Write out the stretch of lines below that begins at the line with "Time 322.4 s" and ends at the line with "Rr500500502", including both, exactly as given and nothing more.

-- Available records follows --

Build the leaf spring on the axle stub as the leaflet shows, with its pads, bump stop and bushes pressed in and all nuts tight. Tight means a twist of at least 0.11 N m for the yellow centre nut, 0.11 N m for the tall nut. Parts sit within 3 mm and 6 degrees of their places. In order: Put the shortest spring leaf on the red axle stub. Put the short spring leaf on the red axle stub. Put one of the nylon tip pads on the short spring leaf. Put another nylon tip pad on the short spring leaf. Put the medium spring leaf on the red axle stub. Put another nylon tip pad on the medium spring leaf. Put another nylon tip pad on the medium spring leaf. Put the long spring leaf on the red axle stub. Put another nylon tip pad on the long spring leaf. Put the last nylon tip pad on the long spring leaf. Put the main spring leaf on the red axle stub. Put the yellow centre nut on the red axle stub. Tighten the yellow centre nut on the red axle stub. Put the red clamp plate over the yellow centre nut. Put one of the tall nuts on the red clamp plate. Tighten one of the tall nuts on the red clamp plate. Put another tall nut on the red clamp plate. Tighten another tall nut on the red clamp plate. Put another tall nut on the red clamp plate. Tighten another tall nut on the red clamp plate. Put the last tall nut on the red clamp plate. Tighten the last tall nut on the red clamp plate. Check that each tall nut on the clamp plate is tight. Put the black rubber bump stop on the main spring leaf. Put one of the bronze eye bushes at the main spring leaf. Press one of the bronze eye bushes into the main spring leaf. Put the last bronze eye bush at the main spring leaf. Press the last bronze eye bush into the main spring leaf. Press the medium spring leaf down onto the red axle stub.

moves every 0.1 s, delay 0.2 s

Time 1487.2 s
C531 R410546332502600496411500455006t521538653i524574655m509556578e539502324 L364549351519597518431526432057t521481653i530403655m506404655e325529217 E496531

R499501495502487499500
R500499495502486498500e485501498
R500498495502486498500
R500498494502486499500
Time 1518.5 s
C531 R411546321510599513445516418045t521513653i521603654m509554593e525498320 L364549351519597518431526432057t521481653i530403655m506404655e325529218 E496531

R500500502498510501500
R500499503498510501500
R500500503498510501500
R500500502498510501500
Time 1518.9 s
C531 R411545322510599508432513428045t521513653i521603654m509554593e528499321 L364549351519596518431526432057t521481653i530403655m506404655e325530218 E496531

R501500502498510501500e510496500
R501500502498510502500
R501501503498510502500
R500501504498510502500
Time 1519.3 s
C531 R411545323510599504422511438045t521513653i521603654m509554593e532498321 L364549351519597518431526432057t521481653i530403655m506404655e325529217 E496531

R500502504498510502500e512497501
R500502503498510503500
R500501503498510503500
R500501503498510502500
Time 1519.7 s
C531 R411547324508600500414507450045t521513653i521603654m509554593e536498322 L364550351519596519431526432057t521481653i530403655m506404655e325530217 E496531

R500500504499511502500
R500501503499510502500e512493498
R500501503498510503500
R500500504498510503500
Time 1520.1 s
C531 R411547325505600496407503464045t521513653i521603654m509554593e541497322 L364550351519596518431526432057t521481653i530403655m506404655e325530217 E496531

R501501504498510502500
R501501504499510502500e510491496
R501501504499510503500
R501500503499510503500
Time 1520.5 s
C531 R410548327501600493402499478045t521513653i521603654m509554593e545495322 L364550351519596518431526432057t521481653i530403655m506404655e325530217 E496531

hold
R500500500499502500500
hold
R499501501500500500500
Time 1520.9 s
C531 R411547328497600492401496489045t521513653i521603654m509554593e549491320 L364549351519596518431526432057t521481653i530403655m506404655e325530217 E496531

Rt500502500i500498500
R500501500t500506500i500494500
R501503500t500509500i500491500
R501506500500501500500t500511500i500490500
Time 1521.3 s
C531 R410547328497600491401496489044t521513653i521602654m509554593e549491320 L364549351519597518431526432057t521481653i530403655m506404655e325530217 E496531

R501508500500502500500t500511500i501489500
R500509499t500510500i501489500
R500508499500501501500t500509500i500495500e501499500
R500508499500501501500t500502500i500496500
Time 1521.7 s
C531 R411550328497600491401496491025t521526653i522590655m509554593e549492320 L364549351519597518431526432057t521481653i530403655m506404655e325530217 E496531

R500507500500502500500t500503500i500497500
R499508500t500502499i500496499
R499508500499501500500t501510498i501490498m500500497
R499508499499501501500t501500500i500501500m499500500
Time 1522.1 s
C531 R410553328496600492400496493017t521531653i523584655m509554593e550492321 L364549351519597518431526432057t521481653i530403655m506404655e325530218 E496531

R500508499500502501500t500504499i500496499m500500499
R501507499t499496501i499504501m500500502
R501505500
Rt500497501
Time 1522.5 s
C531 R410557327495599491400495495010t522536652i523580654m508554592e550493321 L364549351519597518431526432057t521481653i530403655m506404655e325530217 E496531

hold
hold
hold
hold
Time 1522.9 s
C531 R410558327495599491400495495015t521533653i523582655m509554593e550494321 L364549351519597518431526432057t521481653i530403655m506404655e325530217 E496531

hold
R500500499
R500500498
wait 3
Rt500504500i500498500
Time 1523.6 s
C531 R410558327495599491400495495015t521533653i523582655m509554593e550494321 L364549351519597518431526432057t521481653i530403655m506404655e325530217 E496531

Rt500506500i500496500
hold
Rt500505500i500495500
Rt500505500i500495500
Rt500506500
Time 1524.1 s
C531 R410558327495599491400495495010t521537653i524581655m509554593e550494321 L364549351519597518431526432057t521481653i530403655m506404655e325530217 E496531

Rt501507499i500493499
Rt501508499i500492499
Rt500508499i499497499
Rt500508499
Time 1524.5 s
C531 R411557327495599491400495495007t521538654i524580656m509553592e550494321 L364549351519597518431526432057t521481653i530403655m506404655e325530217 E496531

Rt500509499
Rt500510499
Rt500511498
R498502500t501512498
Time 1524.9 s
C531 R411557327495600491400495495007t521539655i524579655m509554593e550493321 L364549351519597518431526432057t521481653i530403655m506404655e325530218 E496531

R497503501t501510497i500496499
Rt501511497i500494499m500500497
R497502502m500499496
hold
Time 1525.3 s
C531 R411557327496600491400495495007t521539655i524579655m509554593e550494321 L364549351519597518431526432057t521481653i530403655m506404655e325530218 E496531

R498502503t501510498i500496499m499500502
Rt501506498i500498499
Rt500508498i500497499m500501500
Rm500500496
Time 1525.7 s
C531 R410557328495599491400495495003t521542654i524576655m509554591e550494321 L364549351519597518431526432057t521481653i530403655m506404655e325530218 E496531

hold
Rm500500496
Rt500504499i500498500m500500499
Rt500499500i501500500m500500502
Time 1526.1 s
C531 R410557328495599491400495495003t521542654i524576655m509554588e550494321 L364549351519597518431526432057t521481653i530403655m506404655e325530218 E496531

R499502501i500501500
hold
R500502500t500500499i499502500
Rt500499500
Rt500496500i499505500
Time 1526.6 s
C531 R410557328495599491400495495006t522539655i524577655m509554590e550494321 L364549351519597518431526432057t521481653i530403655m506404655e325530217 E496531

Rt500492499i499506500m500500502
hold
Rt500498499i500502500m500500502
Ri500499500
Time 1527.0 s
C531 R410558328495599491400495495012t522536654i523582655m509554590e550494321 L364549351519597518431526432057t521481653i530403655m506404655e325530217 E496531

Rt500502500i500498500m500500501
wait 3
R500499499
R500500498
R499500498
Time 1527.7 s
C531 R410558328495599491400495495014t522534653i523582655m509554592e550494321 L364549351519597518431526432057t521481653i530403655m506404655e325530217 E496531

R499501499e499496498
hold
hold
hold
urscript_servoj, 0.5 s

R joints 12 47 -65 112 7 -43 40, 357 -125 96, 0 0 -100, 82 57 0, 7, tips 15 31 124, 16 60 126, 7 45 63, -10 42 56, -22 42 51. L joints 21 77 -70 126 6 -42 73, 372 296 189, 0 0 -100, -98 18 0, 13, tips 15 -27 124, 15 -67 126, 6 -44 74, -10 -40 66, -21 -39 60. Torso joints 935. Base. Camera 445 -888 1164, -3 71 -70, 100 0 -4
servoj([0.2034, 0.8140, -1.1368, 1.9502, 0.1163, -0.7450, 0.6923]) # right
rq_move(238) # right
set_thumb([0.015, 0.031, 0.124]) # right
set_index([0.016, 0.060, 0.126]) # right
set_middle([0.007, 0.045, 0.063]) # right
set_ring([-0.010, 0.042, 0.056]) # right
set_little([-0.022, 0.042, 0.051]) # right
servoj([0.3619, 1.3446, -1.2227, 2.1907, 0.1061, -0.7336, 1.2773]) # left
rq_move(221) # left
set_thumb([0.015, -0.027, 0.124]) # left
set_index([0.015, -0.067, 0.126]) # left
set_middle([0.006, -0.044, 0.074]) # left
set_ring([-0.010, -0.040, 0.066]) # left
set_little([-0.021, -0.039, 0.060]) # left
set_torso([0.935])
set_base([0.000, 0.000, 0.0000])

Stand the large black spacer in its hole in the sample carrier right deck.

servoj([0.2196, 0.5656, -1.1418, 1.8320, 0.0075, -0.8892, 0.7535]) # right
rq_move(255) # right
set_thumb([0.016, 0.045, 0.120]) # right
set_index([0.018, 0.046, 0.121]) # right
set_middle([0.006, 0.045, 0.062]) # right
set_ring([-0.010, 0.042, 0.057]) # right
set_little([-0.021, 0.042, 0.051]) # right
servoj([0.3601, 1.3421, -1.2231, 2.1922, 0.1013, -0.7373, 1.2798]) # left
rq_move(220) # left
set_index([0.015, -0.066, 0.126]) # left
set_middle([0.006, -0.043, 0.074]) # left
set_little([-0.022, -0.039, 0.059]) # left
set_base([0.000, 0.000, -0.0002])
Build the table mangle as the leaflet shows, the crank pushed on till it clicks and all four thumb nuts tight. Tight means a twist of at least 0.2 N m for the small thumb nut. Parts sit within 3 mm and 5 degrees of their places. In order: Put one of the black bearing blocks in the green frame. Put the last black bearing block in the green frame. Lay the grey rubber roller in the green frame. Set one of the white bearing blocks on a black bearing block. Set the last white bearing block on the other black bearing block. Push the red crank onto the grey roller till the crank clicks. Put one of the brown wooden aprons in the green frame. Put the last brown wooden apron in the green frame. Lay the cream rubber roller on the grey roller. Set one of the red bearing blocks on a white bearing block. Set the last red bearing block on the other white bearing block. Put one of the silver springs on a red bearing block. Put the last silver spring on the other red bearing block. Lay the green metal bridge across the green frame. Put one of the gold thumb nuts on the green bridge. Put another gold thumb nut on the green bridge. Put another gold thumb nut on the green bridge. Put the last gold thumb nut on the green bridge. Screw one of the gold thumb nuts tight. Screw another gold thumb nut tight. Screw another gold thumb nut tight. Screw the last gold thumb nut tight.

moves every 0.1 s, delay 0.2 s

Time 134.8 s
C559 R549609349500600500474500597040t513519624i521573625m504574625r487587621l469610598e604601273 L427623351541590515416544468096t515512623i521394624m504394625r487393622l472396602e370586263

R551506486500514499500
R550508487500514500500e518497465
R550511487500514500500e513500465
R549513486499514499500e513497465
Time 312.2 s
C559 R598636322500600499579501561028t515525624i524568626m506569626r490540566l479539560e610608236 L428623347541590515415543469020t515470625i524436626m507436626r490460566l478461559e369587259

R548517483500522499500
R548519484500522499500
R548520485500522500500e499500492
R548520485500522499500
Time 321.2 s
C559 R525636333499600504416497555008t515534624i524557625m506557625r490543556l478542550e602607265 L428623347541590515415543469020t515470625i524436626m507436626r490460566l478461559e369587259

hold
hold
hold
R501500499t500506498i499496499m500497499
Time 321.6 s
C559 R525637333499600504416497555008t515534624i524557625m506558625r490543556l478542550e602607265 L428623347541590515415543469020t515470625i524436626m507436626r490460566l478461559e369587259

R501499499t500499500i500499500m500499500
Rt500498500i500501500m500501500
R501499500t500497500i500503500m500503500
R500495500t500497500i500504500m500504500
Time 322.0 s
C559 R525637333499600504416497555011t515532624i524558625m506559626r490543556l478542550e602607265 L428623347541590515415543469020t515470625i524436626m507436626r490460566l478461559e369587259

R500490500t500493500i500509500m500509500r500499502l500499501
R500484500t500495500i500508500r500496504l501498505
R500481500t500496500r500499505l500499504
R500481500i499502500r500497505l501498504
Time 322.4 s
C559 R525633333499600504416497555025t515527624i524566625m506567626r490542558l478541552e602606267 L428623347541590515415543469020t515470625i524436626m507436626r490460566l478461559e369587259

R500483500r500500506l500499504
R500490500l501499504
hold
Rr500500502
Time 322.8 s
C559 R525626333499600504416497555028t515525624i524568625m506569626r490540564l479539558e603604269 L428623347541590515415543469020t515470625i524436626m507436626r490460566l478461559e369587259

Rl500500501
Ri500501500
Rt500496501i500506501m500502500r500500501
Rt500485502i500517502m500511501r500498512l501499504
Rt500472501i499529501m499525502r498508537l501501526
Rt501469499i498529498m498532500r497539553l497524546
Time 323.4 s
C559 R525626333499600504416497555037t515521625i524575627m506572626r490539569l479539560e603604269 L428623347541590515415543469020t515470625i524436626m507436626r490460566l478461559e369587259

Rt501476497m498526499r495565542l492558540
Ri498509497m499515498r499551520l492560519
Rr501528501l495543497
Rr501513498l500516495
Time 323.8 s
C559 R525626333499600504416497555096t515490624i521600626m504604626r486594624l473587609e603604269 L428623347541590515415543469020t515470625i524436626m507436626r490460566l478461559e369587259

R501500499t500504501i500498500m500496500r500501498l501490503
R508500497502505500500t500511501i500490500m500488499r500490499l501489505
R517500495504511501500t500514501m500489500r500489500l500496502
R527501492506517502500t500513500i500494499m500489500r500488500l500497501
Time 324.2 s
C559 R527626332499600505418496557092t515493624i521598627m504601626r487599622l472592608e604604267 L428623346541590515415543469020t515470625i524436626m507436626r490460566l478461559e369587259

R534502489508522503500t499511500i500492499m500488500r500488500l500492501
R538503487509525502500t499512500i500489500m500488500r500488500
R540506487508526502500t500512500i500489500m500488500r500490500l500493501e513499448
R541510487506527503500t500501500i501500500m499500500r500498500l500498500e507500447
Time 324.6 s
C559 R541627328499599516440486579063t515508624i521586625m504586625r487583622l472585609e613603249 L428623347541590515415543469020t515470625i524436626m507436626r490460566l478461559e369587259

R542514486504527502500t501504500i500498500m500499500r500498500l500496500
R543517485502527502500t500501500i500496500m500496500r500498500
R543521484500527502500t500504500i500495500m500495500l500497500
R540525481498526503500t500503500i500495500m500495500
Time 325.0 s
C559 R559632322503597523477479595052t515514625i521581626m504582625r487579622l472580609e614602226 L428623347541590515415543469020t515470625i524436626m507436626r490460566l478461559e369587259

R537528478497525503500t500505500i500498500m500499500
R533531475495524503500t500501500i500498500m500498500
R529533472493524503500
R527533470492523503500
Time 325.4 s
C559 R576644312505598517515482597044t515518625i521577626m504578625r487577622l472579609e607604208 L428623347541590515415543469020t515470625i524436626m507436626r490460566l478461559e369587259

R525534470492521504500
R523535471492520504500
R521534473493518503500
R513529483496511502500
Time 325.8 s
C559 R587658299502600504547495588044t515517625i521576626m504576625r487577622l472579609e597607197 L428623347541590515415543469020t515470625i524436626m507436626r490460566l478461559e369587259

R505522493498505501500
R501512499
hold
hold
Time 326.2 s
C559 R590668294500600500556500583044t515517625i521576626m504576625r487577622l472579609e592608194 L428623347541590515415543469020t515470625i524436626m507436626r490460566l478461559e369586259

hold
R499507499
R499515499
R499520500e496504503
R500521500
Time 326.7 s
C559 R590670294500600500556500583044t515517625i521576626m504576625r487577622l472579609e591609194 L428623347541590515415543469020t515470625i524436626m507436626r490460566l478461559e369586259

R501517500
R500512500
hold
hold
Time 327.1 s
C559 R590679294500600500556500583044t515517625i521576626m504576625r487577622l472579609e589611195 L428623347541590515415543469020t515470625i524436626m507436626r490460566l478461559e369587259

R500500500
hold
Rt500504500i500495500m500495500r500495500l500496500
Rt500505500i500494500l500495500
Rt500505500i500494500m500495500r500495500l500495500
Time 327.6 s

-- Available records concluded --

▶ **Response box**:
Time 322.4 s
C559 R525633333499600504416497555025t515527624i524566625m506567626r490542558l478541552e602606267 L428623347541590515415543469020t515470625i524436626m507436626r490460566l478461559e369587259

R500483500r500500506l500499504
R500490500l501499504
hold
Rr500500502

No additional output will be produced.